We irradiated N-doped 4H SiC (0001) wafers with Ti:Al2O3 femtosecond laser pulses (λ = 800 nm (1.55 eV), τ = 150 fs, 100 Hz) at normal incidence in a vacuum chamber at 26.6 Pa (0.20 Torr). The pulse number was controlled by a mechanical shutter. The beam diameter of ωo = 284 μm x 324 μm was measured at 1/e2 of the peak intensity with CCD camera. We used an average fluence.
4. Results and discussion
Figure 2 shows pulse number dependence of the optical damage threshold for SiC surface by 150 fs femtosecond laser irradiation. The optically-damaged area is measured by optical microscope. The damage threshold fluence is determined at which no damage is observed. As shown in Fig. 2, the damage threshold is decreased as the irradiation pulse number is increased. This result is due to the incubation effect. The experimental damage threshold is proportional to N-0.33 (N: pulse number). It is likely to create the defects such as color center by successive laser pulse irradiation . The damage threshold is reduced mainly by net optical absorption of the created surface defects .
Surface damage threshold depends on the defect formation , defect density  and beam spot size . The result shown in Fig. 2 is also due to the optical absorption and scattering at created surface defects. As a result, the damage threshold decreases with increasing laser pulse number.
Figure 3 shows SEM images of the SiC surface after the laser irradiation. As it is shown in Fig. 3(b), the ablated area seems similar to the irradiate laser beam diameter of 284 μm x 324 μm. Especially, linear cracks shown in (a) and (c) are observed inside the beam spot.
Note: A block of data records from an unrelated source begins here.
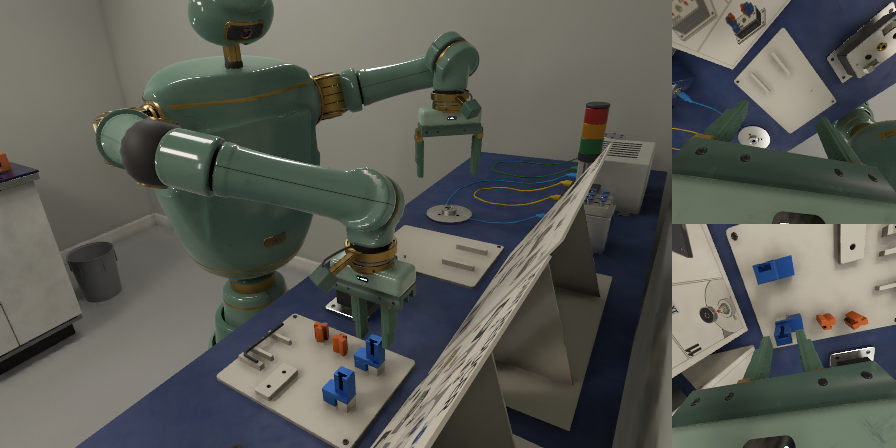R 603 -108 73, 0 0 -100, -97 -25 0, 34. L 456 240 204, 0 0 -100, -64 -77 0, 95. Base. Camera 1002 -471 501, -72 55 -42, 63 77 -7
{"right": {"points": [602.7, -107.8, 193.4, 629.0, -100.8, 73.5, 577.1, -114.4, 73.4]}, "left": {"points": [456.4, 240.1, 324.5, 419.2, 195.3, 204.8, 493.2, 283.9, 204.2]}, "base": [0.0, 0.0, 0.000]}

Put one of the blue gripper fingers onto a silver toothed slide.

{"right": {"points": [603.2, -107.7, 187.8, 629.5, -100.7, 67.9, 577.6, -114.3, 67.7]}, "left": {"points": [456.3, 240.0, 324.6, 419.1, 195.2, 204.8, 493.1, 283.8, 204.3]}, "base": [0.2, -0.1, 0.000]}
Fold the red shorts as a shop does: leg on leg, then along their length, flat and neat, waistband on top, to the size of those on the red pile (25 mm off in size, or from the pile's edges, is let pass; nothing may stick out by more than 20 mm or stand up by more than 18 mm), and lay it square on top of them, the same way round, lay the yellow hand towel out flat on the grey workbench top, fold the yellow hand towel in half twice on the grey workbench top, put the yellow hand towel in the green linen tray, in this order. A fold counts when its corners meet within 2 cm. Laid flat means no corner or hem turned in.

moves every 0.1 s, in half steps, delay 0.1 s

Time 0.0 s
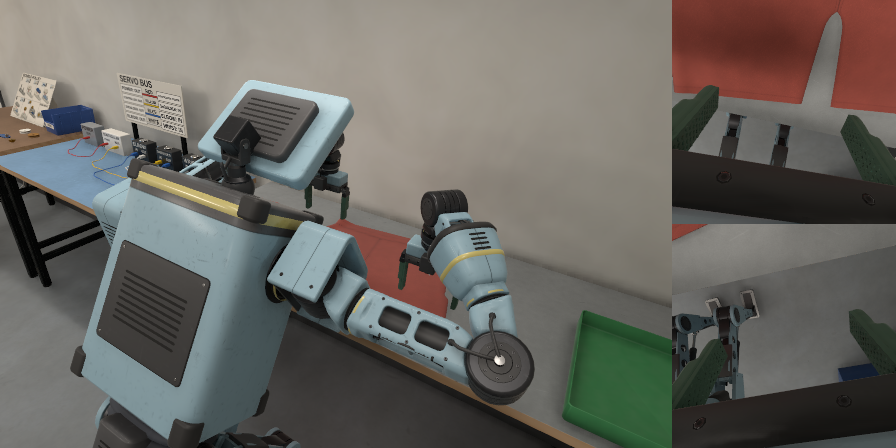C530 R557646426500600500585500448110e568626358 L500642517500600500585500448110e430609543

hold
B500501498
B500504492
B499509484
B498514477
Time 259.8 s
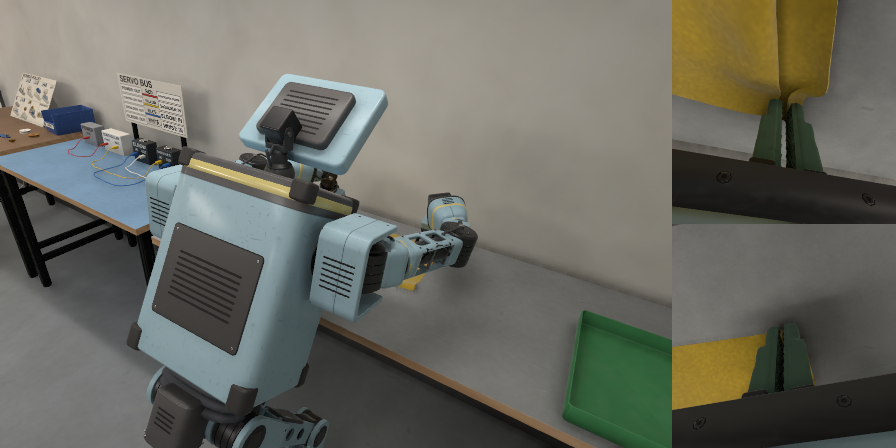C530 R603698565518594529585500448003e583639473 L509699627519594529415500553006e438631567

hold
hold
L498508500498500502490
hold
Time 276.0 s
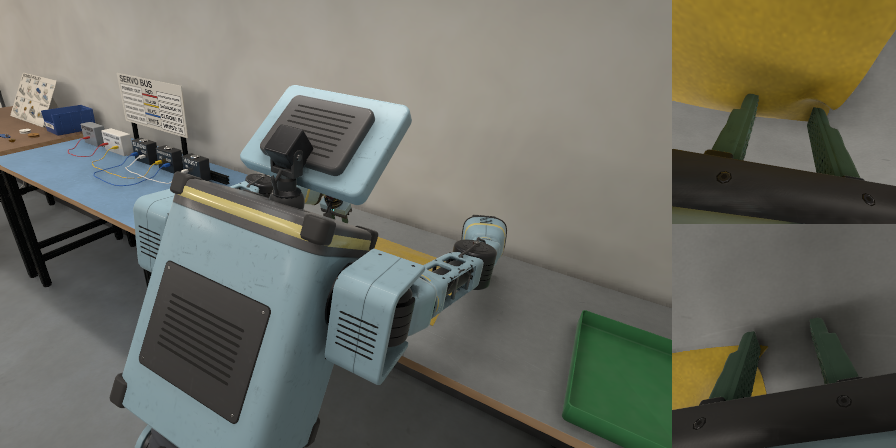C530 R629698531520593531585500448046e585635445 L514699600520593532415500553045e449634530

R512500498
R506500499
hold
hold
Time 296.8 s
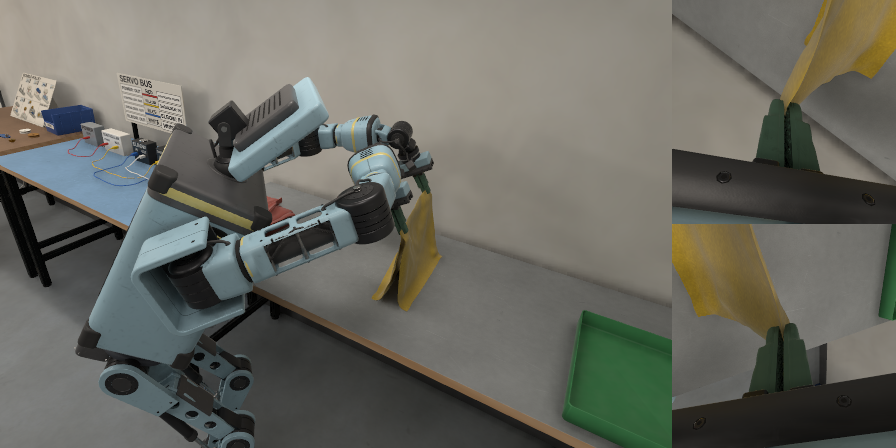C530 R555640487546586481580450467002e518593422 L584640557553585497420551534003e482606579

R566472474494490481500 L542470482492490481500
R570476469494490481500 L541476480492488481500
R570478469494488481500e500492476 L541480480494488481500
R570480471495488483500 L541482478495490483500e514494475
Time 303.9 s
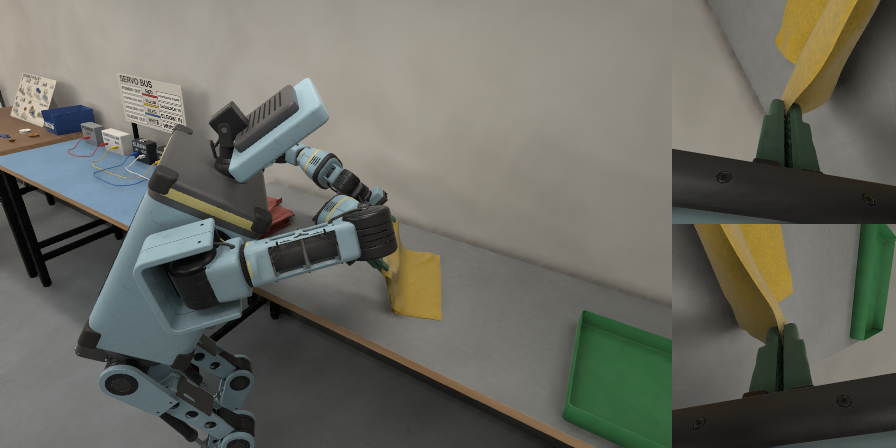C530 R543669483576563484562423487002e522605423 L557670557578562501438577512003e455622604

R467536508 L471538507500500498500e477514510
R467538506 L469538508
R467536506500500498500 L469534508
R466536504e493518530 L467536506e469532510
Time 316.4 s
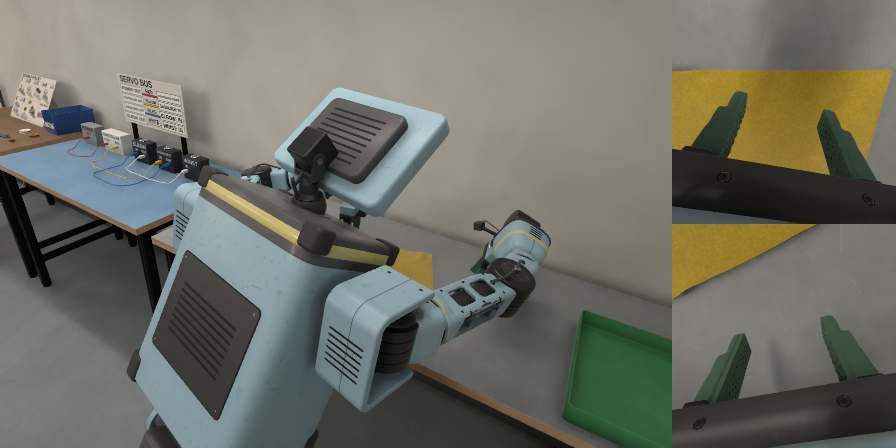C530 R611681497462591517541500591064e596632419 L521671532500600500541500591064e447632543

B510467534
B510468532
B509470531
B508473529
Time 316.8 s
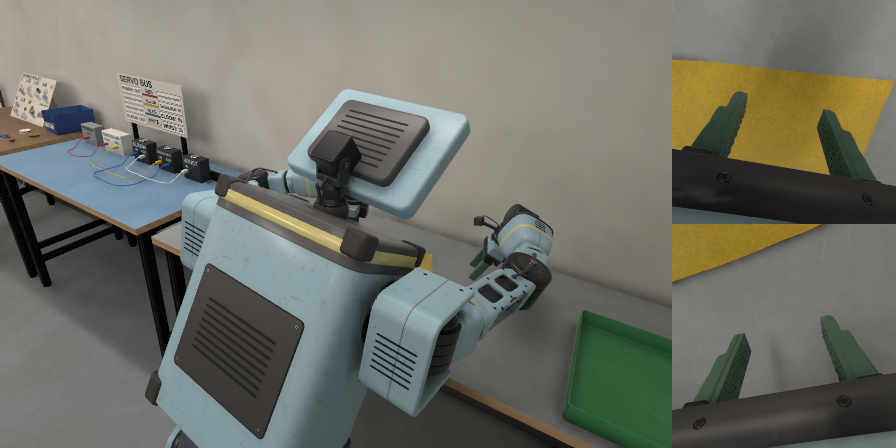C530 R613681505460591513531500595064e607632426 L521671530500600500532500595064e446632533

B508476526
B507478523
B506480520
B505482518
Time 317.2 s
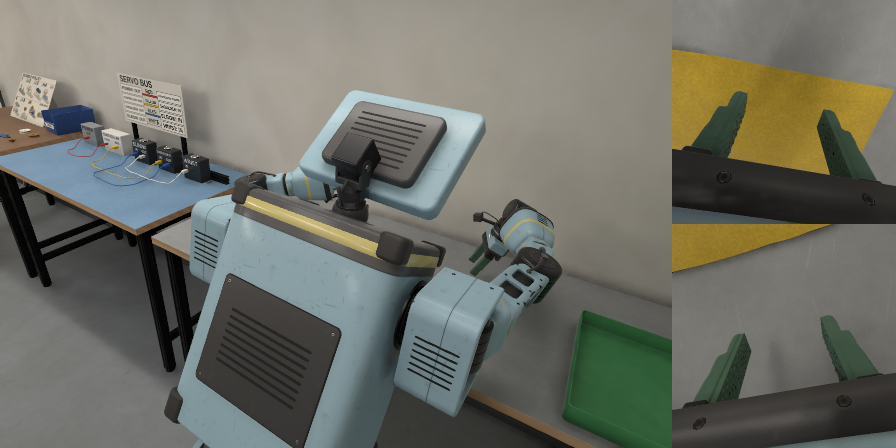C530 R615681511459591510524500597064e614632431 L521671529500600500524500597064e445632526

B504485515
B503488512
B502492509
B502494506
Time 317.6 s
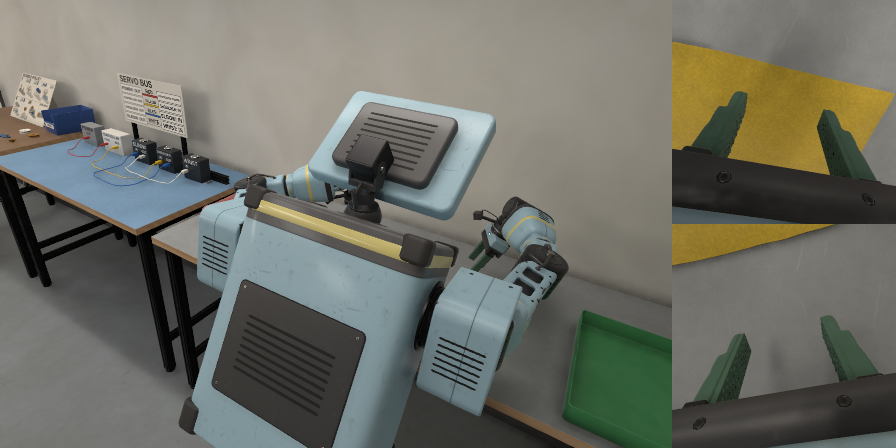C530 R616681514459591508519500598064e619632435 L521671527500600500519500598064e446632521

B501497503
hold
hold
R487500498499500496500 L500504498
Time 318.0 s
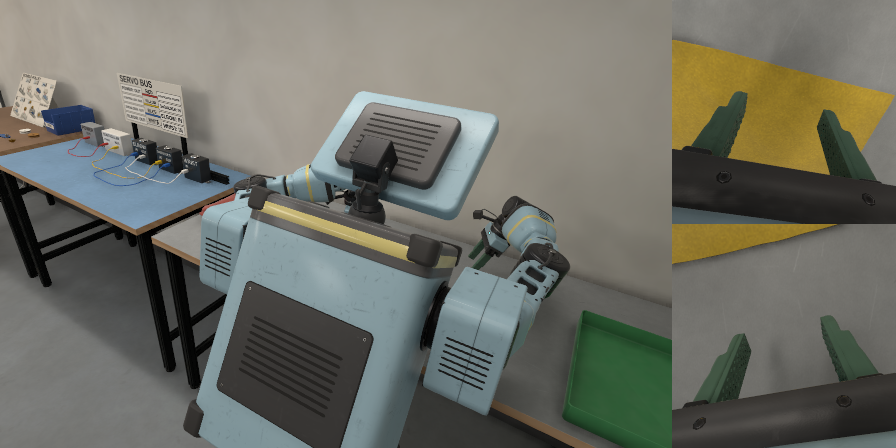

Figure 4 shows SEM images of the SiC surfaces after laser irradiation with 0.3 J/cm2, 50 pulses and 100 pulses. Both experimental results have the same crack formed in the irradiated area and the cracks are randomly formed on the substrate surfaces. Figure 5 shows the magnified SEM images of the rectangular area surrounded by a white dashed line in Fig. 4(a). Inside the rod-like crack, HSFL with average period of 200 nm is observed perpendicular to the irradiated laser polarization. In Fig. 5(b), the grooves of the ripple structure are observed to be deep. To explain the basic interaction mechanism between the incident laser and the SiC surface, we simulate the optical field intensity distribution on the surface during the laser irradiation using 3D FDTD method.
Figure 6 shows the distribution of the simulated optical field intensity on xy plane induced by a single crater structure on the surface. SiC is optically transparent at 800 nm (1.55 eV) due to the wide bandgap of 3.2 eV. Figures 6(a) and 6(c) show the simulated results of the system with a 140 nm wide, 700 nm long, and 200 nm deep crater. While Figs. 6(b) and 6(d) show the results of the system with a 100 nm wide, 1500 nm long, and 200 nm deep crater.
The two systems are to simulate the early stages of HSFL formation. An optical enhancement factor of the entire substrate is lower than unity due to the Fresnel reflection on the substrate surface. Enhanced near-field zone with intensity of 0.5 is obtained near the edge of the long direction of the crater structure. This high intensity zone will induce the ablation for HSFL growth perpendicular to the polarization direction. Actually average growth rate of HSFL along the longitudinal crater direction is estimated in experiment to be 48.9 nm/pulse, as will be shown later in Fig. 8. Evaluating the spatial periodicity of the interference pattern from Fig. 6(c), we obtain 240 nm approximately, while the experimental periodicity of the formed HSFL is 200 nm approximately (Fig. 5(a)). The simulated periodicity of theinterference pattern is close to the experimental result. The deviation would be caused due to multiple-pulse irradiation effects. Electromagnetic wave is propagating perpendicular to the polarization direction. It is the driving energy to increase the number of HSFL perpendicular to the polarization by nanoablation process and HSFL is governed by the scattering far-field distribution. The interference between the incident light and the scattered far-field obtained around the ripples may create the interference pattern of the light intensity distribution.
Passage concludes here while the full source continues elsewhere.